Oracle GoldenGate 11g in the Enterprise
IOUG SELECT Journal 04/11
By Steve Karam
Oracle GoldenGate has generated a lot of buzz in the Oracle
community since this was acquired by Oracle Corporation in 2015. The
GoldenGate product is marketed by Oracle as a niche application, but
one that can be of use in nearly any Oracle environment.
Additionally, Oracle has made it clear that they expect GoldenGate
to be the chief replication method in the future instead of Streams
of Advanced Replication.
The reasoning behind this is simple: GoldenGate is a true
heterogeneous replication solution which is not tied directly to the
Oracle software. Using GoldenGate, it is possible to replicate from
nearly any commercial database to any other commercial database.

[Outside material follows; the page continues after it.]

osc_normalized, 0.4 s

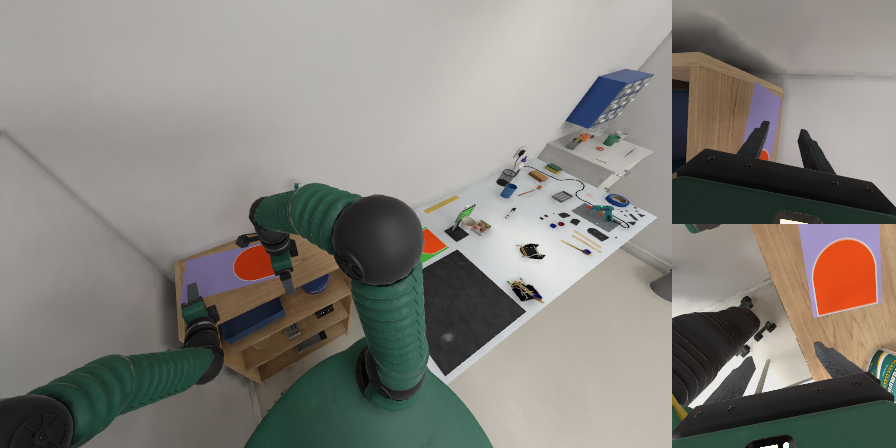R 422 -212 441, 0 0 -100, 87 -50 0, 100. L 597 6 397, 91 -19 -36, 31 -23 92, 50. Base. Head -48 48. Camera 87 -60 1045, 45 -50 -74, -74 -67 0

Available platforms include: DB2, MySQL, Oracle, SQL/MX, SQL
Server, Sybase, Teradata, TimesTen, flat files, and many other
platforms via Java. The software is capable of replicating in near
real time or with a lag, and can take a single source and pump it to
multiple destinations. GoldenGate is like the highway system for
databases, allowing quick transfers to and from any location with
many extra destinations easily available.
GoldenGate accomplishes these tasks through a simple set of
processes centered on Java Message Service (JMS) for communication.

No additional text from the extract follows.